31. The method of Claim 28, further comprising:
keeping an electronic logic unit in an unpowered state, the electronic logic unit configured to receive command signals from the wireless receiver and process said signals to control at least one of the motor and the valve;
if the wireless receiver receives a wireless signal, switching the logic unit to a powered state.

32. The method of Claim 28, further comprising:
transmitting wireless command signals from a remote location to the wireless receiver, each signal being transmitted for a duration at least as long as a set time period; and keeping the wireless receiver in its unpowered state for no more than said set time period during each cycle.

33. A power saving valve controller comprising:
a flow controller comprising an inlet, an outlet, a fluid flow path defined between the inlet and outlet, and an electrically actuated valve positioned to selectively close the fluid flow path; and electronic components in communication with said flow controller, the electronic components comprising:
a wireless receiver configured to receive wireless command signals for controlling the valve; and a power control unit configured to repeatedly switch the wireless receiver between powered and unpowered states in a cycle.

34. The power saving valve controller of Claim 33, further comprising an electronic logic unit configured to process said signals, wherein the power control unit is configured to beep the electronic logic unit in an unpowered state until the wireless receiver receives a wireless command signal, the power control unit configured to switch the electronic logic unit to a powered state after the receiver receives the wireless command signal.

35. A power saving valve controller comprising:
a flow controller comprising an inlet, an outlet, a fluid flow path defined between the inlet and outlet, and an electrically actuated valve positioned to selectively close the fluid flow path; and electronic components in communication with said flow controller, the electronic components comprising:
a wireless receiver configured to receive wireless command signals for controlling the valve; and a power control unit configured to reduce power consumption by applying an initial voltage to initiate movement of the valve and reducing the voltage to the valve after the valve begins moving but before movement of the valve is intended to stop.
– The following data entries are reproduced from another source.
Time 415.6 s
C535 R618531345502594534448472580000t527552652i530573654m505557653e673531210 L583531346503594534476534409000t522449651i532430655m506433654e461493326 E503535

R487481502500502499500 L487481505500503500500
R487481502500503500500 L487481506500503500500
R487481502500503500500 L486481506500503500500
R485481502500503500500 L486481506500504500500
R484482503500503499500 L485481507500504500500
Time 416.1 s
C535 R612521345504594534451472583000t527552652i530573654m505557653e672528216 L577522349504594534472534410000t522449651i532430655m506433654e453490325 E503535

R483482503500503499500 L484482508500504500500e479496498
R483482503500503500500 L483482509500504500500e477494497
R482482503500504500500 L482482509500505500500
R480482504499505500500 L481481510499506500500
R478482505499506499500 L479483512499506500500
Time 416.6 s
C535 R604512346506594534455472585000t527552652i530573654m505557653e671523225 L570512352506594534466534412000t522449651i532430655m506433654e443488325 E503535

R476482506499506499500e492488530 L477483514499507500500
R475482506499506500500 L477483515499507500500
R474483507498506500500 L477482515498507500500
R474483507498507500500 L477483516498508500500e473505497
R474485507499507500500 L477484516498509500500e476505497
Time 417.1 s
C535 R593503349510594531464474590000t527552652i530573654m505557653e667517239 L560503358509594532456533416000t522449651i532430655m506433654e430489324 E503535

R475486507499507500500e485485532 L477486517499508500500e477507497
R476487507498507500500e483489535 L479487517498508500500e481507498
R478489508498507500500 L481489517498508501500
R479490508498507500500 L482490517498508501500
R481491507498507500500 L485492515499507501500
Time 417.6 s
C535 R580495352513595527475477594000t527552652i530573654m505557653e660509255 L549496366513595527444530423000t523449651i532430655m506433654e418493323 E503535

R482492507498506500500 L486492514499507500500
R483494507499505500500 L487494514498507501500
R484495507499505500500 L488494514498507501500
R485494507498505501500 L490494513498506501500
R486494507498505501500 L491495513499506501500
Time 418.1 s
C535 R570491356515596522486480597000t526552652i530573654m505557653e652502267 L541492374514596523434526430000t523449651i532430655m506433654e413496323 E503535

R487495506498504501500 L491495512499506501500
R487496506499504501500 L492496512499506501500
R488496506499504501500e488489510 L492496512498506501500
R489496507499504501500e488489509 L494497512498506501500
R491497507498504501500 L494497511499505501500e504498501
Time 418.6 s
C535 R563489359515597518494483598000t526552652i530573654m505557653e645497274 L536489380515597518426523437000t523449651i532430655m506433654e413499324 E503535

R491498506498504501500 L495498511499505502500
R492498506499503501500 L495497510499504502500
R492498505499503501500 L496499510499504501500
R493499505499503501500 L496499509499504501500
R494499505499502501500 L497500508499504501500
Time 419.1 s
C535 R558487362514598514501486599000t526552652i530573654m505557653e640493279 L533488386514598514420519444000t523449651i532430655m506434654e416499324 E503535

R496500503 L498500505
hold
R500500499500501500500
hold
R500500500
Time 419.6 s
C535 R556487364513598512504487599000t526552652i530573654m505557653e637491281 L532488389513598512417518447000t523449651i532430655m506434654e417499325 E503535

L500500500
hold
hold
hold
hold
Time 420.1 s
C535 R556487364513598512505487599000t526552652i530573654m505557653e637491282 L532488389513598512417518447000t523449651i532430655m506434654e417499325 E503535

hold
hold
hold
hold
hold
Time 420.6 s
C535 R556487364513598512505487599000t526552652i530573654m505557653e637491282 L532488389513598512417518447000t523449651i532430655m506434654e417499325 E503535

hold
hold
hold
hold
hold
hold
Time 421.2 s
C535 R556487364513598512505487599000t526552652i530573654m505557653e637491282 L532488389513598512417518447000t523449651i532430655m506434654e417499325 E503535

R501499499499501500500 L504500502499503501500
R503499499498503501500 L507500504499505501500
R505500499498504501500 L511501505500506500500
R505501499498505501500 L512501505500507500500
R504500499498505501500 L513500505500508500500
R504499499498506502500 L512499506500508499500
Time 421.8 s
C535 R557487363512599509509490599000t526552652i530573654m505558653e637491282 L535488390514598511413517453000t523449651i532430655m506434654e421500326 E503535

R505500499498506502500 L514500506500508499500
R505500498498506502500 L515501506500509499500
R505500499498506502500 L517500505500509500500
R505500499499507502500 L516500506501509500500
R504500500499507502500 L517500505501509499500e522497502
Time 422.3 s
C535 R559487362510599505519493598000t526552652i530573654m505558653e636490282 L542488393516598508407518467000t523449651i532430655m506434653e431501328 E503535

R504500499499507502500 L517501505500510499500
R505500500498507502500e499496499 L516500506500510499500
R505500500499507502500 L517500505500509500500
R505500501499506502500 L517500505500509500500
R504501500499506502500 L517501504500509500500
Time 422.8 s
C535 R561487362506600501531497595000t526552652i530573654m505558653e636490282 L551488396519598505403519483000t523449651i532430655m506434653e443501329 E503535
36. A method of reducing the power consumed by a flow controller, said method comprising:

repeatedly switching on and off a receiver configured to receive wireless command signals for controlling an electrically actuated valve of the flow controller; and if the receiver receives a wireless command signal, keeping the receiver on to allow the receiver to transmit the command signal to the electrically actuated valve.

37. A method of reducing the power consumed by a flow controller, said method comprising:
keeping an electronic logic unit in an unpowered state until a detection unit detects a wireless signal, the electronic logic unit configured to receive the signal from the detection unit and process said signal to control a valve in the flow controller; and powering the electronic logic unit when the detection unit detects a wireless signal.

38. A method of reducing the power consumption of a system for controlling at least one of fluid flow in a hose system and a motor driving rotation of a reel drum for spooling a hose of the hose system , said method comprising:
applying an initial voltage to initiate movement of a mechanical device; and reducing said initial voltage after the mechanical device begins moving but before the mechanical device is instructed to stop moving.

39. The method of Claim 38, wherein the mechanical device is a valve positioned to selectively close a fluid flow path through the hose system.

40. The method of Claim 38, wherein the mechanical device is the motor driving rotation of the reel drum.